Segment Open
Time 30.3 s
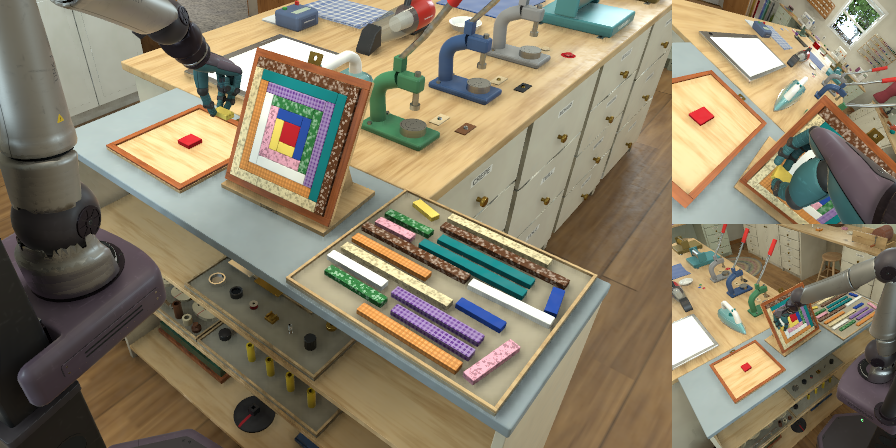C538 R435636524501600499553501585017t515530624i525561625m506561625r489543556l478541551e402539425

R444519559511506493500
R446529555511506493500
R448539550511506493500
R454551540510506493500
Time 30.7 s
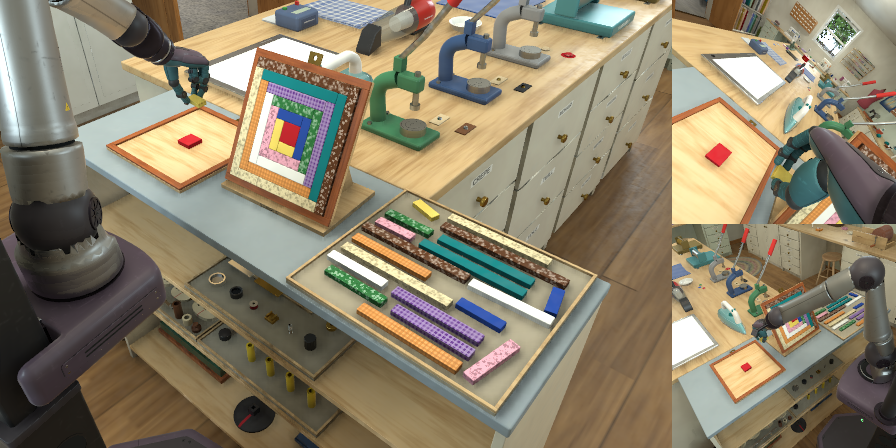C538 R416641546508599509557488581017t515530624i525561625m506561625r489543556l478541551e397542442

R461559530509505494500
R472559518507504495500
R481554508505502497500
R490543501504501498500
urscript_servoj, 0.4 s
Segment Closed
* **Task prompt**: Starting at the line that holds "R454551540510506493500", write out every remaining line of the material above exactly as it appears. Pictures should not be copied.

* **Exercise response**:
R454551540510506493500
Time 30.7 s
C538 R416641546508599509557488581017t515530624i525561625m506561625r489543556l478541551e397542442

R461559530509505494500
R472559518507504495500
R481554508505502497500
R490543501504501498500
urscript_servoj, 0.4 s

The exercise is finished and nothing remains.